Il y a des artistes qui peignent. Et d’autres qui dévoilent. Jean-Luc Curabet appartient sans conteste à cette seconde catégorie : celle des plasticiens qui déplacent les lignes, non par provocation, mais par lucidité. Par fidélité à une vision du monde qui refuse l’oubli facile, le beau vide, ou l’image convenue. Né en Moselle et autodidacte revendiqué, Jean-Luc Curabet développe depuis plus de dix ans une œuvre troublante, dense, immédiatement reconnaissable — à la frontière du pop-surréalisme, de la mémoire altérée et de l’humanité recomposée.
Sa matière première ? La photographie ancienne. Pas celle des icônes, mais celle des visages oubliés, des portraits silencieux figés dans le temps. À partir de ces reliques visuelles, il crée une écriture plastique intense : impression numérique, feuille d’or, peinture, ajouts de symboles, éclats narratifs. Chaque œuvre devient un champ de tension entre figuration et déconstruction, entre passé et métamorphose. Ce qu’il cherche à montrer ? Ce qui reste sous l’image. Ce qui résiste derrière le sourire ou le cadre. Un éclat d’âme, une cicatrice, un souvenir réinventé.
Il ne s’agit pas, chez Jean-Luc Curabet, de faire joli. Ni de restaurer. Il s’agit de transformer. De détourner les codes esthétiques et émotionnels pour faire surgir autre chose : un choc poétique, une présence nouvelle. Sa série phare, Les Âmes Égarées, cristallise cette approche. Il y ressuscite des figures anonymes, les entoure de couleurs vives, de motifs absurdes, d’éléments décalés — comme si la mémoire, soudain, se mettait à crier. Ou à rêver autrement.

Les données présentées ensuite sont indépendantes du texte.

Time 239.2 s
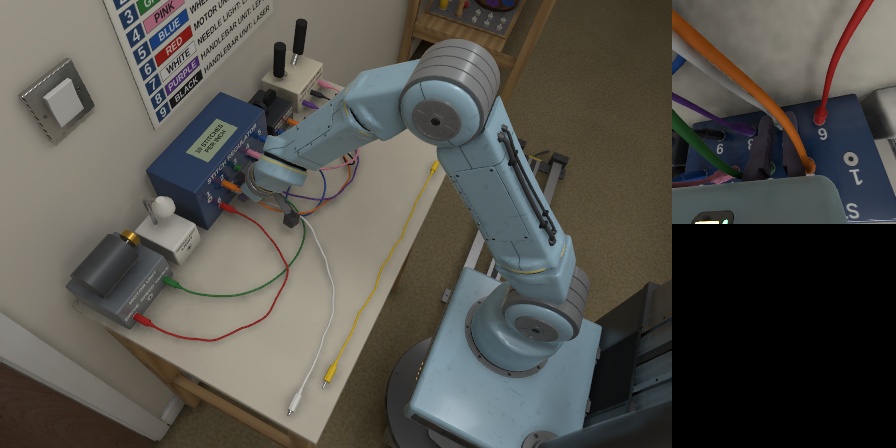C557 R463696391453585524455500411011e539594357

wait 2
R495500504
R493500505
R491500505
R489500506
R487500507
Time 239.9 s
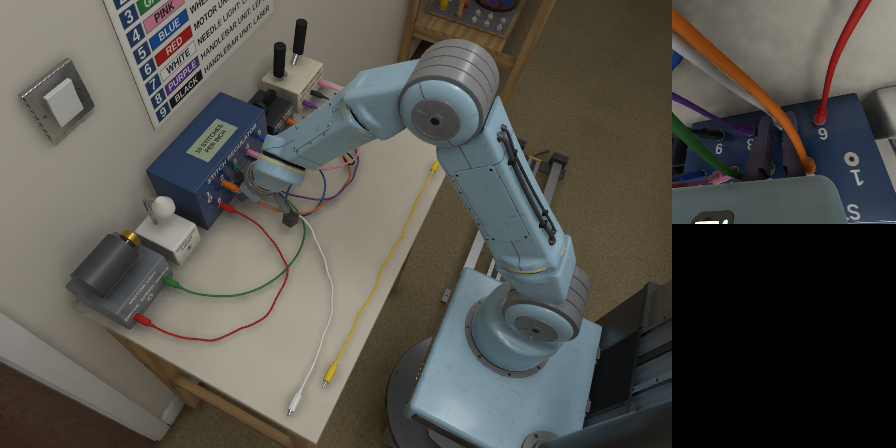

Ce qui frappe dans son travail, c’est aussi l’équilibre entre tendresse et ironie. L’enfance n’est jamais loin, ni la violence sourde de ce qu’elle traverse. Des monstres doux surgissent dans ses œuvres. Des allégories colorées nous parlent de deuil, de société, d’identité, sans discours, mais avec intensité. Jean-Luc Curabet peint des vertiges. Il découpe dans la banalité des visages ce qui les rend vivants : la faille. L’éclat. Le silence. Le trop-plein.
Présent dans de nombreuses foires internationales (Art Miami, Affordable Art Fair Londres ou Séoul…), il cultive une trajectoire indépendante, exigeante, sans effet de manche. Il n’expose pas pour séduire : il expose pour dire. Et c’est ce qui rend son œuvre précieuse. Parce qu’elle nous parle sans bruit, mais avec force. Parce qu’elle creuse. Parce qu’elle nous oblige à regarder autrement.
Jean-Luc Curabet ne cherche pas à plaire. Il cherche à toucher. Et dans un monde d’images standardisées, ce simple geste devient rare, nécessaire, essentiel.